Les efforts de l’Europe pour combler ses lacunes énergétiques


Les sanctions contre la Russie et un verrouillage de Covid en Chine ont réduit les volumes de fret à Rotterdam, le port maritime le plus fréquenté d’Europe. Mais une cargaison est en plein essor : le gaz naturel liquéfié.

Importer plus de GNL est une priorité alors que l’UE tente de réduire sa dépendance à l’égard du gaz fourni par la Russie, dans l’intention de priver Moscou de fonds pour sa guerre en Ukraine. Mais le terminal GNL de Rotterdam affiche complet. Des travaux d’agrandissement sont en cours mais ne seront pas rapides.

« Le GNL est un défi. Il nous fournira le plus de restrictions de toutes les marchandises que nous importons », a déclaré le directeur général du port, Allard Castelein. « Vous ne pouvez pas construire un [LNG] réservoir pendant la nuit.

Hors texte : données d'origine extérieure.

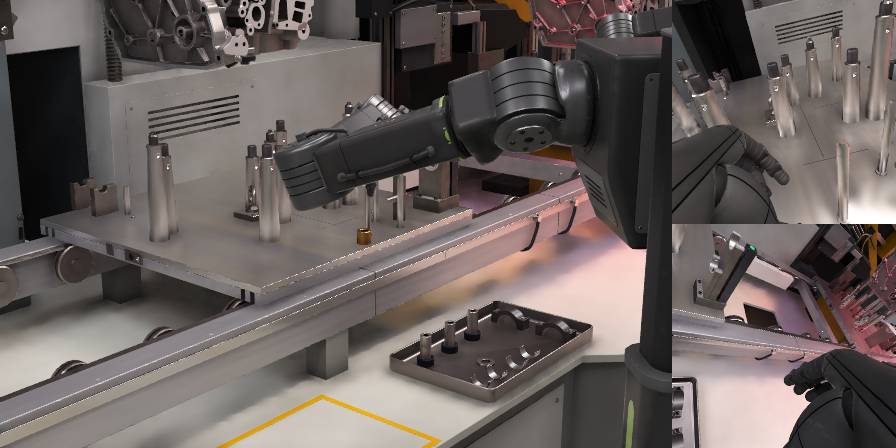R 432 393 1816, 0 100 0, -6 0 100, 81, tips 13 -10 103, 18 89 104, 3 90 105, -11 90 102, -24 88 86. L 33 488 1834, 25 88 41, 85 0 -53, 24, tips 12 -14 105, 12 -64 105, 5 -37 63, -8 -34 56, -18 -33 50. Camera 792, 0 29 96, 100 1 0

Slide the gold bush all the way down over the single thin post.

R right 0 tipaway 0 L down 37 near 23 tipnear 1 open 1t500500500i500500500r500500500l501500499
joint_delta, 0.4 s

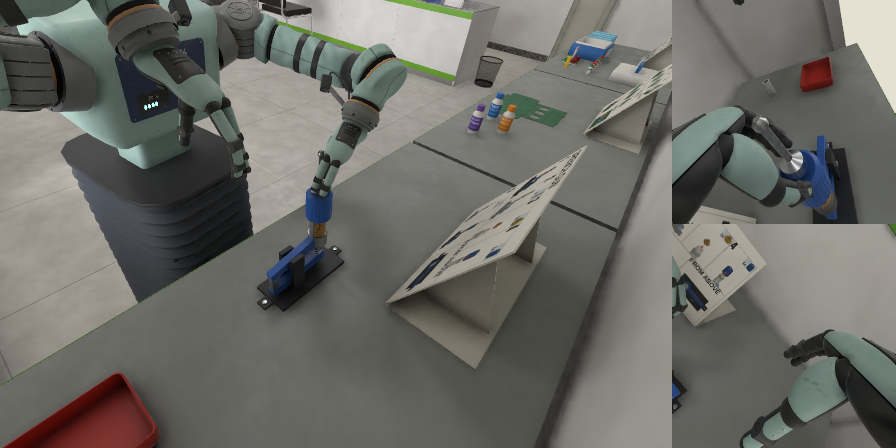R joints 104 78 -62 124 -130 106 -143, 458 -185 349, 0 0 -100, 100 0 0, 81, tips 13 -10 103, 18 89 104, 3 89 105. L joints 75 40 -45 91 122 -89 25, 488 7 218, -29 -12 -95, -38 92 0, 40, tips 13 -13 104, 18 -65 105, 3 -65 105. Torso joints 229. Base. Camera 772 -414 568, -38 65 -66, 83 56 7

Pendant ce temps, à 1 500 km, l’Espagne a un problème de capacité différent. Le pays compte plus qu’assez de terminaux méthaniers : un est même mis sous cocon. Ce qui manque, ce sont suffisamment de gazoducs pour acheminer le gaz vers les marchés qui en ont besoin en Europe centrale. Un projet de construction d’une autre liaison vers la France, le pipeline Midcat, est au point mort depuis des années.

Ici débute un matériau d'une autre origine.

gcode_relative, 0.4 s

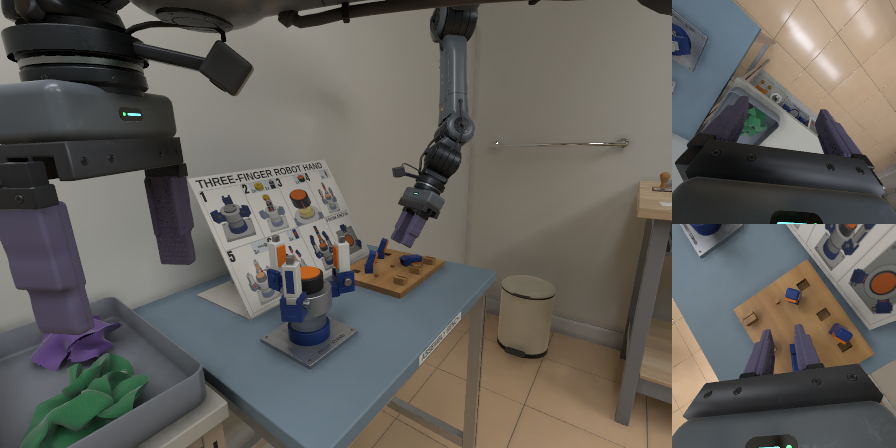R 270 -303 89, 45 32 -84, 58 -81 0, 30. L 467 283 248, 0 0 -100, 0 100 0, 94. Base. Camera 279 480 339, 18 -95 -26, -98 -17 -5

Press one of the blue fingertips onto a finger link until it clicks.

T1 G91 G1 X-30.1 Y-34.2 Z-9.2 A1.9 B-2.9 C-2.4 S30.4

L’Espagne représente une grande partie de la capacité d’importation de GNL de l’UE, avec six terminaux d’importation en exploitation. Mais acheminer du gaz en Europe est difficile avec seulement deux pipelines à travers les Pyrénées vers la France, capables de gérer à peine un dixième de la capacité d’importation de GNL. Les régulateurs ont rejeté un autre pipeline, connu sous le nom de Midcat, en 2019 comme trop cher. Madrid a renouvelé les appels à sa construction.

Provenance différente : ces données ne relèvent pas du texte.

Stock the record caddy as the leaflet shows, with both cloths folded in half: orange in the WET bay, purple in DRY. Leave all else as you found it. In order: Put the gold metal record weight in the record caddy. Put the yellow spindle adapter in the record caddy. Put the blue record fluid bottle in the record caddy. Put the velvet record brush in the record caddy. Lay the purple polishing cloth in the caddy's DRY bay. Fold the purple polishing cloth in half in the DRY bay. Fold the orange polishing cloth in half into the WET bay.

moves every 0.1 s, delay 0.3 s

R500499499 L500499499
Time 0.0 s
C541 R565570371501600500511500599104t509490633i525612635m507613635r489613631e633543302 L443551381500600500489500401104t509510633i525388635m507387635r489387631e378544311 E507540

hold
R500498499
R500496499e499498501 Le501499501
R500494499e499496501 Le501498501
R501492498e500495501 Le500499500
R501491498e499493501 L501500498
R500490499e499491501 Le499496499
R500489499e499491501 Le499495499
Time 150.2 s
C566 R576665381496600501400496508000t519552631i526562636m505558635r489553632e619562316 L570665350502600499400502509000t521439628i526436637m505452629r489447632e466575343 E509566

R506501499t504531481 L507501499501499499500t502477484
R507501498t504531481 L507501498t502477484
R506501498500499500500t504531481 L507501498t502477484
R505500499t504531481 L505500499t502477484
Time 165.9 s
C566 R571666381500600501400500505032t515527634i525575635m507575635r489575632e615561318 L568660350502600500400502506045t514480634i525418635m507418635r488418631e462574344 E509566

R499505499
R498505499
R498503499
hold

« L’Espagne voudrait importer et contribuer à la sécurité de l’Europe. . . Nous aimerions envoyer du gaz en Roumanie, mais comment pouvons-nous le faire s’il n’arrive même pas à Perpignan [on the French side of the border]?” a déclaré Gonzalo Escribano, directeur du programme sur l’énergie et le changement climatique à l’Institut royal Elcano de Madrid. “Nous avons [fewer] des liaisons gazières avec la France qu’avec l’Algérie.

Partout en Europe, les exemples abondent de points de pincement similaires et de lacunes en matière d’infrastructures, trahissant les problèmes auxquels le continent est confronté alors qu’il se débat pour réduire sa dépendance à l’égard de la Russie, qui fournit 40 % des besoins en gaz de l’UE.

Beaucoup existent parce que pendant des décennies, l’UE s’est appuyée sur le gaz russe circulant d’est en ouest, tandis que les fournisseurs d’énergie privés n’étaient guère incités à créer des capacités excédentaires. Aujourd’hui, une plus grande attention est accordée à la manière de sécuriser le GNL à partir d’endroits tels que les États-Unis et de déplacer l’énergie d’ouest en est et vers les États enclavés du centre et de l’est.

Créer plus de capacité de GNL en Allemagne et en Italie

Plus de capacité de regazéification en Allemagne et en Italie map

L’Allemagne ne possède pas de terminaux méthaniers et est pourtant l’un des pays les plus dépendants du gaz russe. Ce serait également une porte d’entrée naturelle pour d’autres pays européens enclavés pour obtenir du GNL. L’Allemagne a loué quatre navires pour regazéifier le GNL, dont certains devraient être opérationnels d’ici la fin de l’année, avant que les installations terrestres conventionnelles ne soient achevées en 2025 et 2026.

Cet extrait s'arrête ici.